Did you know Sarah and I are ordained, licensed chaplains? A lot of people don’t really even know what a chaplain is. I can dispel a few notions about it for you right off the bat here - by telling you what a chaplain is NOT. A chaplain is NOT a pastor, priest or minister of a specific church. And it is just as true to say a pastor is not a chaplain. Pastors work within the setting of a particular church - and oversee, teach and lead within the confines of their particular religion. Chaplains are not necessarily bound to any denomination - and they can find themselves working in a variety of settings with a variety of people in a variety of circumstances.
Hmmmm. Sounds like The Torch might be a good place for chaplains, huh?

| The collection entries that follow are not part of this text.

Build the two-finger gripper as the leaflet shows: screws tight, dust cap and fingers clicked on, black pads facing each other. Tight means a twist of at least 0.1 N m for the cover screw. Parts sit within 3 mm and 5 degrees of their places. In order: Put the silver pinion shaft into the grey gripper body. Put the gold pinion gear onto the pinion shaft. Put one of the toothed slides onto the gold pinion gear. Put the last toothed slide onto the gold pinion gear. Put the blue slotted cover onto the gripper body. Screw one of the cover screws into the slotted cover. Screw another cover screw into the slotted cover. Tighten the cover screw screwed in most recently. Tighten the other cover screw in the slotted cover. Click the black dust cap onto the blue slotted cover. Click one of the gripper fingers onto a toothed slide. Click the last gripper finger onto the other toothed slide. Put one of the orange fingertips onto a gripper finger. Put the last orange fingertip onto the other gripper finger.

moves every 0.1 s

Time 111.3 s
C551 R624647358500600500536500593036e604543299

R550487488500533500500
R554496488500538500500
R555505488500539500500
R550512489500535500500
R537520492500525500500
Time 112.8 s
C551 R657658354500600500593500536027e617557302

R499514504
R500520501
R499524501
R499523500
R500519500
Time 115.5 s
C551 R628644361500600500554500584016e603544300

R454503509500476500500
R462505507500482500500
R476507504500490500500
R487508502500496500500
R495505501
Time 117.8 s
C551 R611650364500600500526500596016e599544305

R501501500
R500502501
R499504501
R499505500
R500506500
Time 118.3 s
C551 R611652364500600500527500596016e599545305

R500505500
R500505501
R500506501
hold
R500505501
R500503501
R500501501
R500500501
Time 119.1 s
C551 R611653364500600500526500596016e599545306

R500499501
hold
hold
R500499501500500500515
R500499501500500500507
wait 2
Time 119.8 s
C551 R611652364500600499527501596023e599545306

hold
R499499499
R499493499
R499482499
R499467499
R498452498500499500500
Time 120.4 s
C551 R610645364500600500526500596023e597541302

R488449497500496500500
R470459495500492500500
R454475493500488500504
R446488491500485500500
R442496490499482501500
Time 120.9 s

We first learned about chaplaincy when an acquaintance approached me and asked if I had ever heard of it. He said he was going through the ordination process and thought it would be a good fit for Sarah and me. At first, I dismissed the idea because I was pretty fed up with religion and I thought chaplains were basically pastors. I knew God was not calling me to put my time into helping yet another church to grow. Sarah and I talked about it briefly, and let it go for a bit. Then, Sarah did some research into chaplaincy. What she found out is chaplain training is all about preparing people to serve God outside the church walls - at work, at school, through a nonprofit, etc. The training can be very emotional, as it touches on the rawest forms of humanity in crisis - and teaches appropriate ways to respond, support and help those in need.
We realized how valuable such knowledge and understanding could be for The Torch, and, hopefully, how we could benefit people we come in contact with - and so we signed up. To be honest, I was not totally prepared for the emotional aspect of the training we received. We both have suffered deep hurts in our lives, and as we learned how to support others in their painful moments, we often came face to face with our own heartaches. Good thing God was with us through the process, because it would have been easy to put all that emotion back into the boxes in our hearts and to just go on living our lives and ignoring our own pain. But we stuck it out and learned much about ourselves and human nature throughout the process.
I think all the deepest needs human beings have have a spiritual component to them. The Apostle Paul wrote: I know what it is to be in need, and I know what it is to have plenty. I have learned the secret of being content in any and every situation, whether well fed or hungry,whether living in plenty or in want. I can do all this through him who gives me strength (Philippians 4:12-13). Paul was a man of God who helped change the world; just think about it - those words were written 2,000 years ago and we are reading them today. That is pretty miraculous. Paul reached a level of spiritual peace and contentment that flowed out into every aspect of his life, and no matter what circumstances he found himself in - peace and contentment prevailed.
Sometimes I feel like my heart will break when I hear peoples’ stories and get a sense of the pain in their lives. Chaplain training has helped me to look deeper as I seek ways to help. And boy do I pray. I pray for so many people in so many situations.
The training has also taught me to respect people and their beliefs. I used to be so quick to judge and dismiss, and I am sure I hurt many feelings along the way. Sometimes I was trying so hard to make people want to come to MY church I didn’t take time to hear them out or even try to understand why they believed what they believed. I encountered a woman many years ago - and we were talking about God, and faith. I asked her what church she went to and she right away said, “Oh, you won’t like it. You won’t approve of me.” I pressed her to tell me, because I thought it seemed strange for her to say that and it piqued my curiosity. She said, “I’m Mormon.” And right away, I drew back and pretty much had a surface relationship with her after that. I wish I knew then what I know now. I am sure my insensitivity and judgment hurt her.
Chaplain training taught me to listen with a heart of understanding. People have spiritual needs and they are seeking to fill them - and we are bombarded in our society with all kinds of solutions. Let’s face it, even in small communities there is a church on practically every corner - and they usually all claim to be the ONE with the ANSWERS. The thing is - there is a very good chance you might not find God in a church. You might not find Him in a religion. Sometimes the activities and rituals and requirements clutter things up so much that even though you are involved and engaged, you still find yourself empty and not acquiring the contentment Paul talks about in Philippians. As a chaplain, I have learned the value of not pulling away from people, and how important it is to keep showing up, and praying that when they see me - when they see us - they will see lives that reflect God’s love.
We want to be there for people in a new and fresh way, to throw a lifeline of hope out wherever we go. To smile and love and be strong in our faith, so, hopefully, others will be strong in theirs - or maybe even start to develop some faith if they have none. Chaplains are prepared to go into the world and listen, and love and help meet the needs of the people they encounter. And Sarah and I are chaplains. I just thought you might like to know.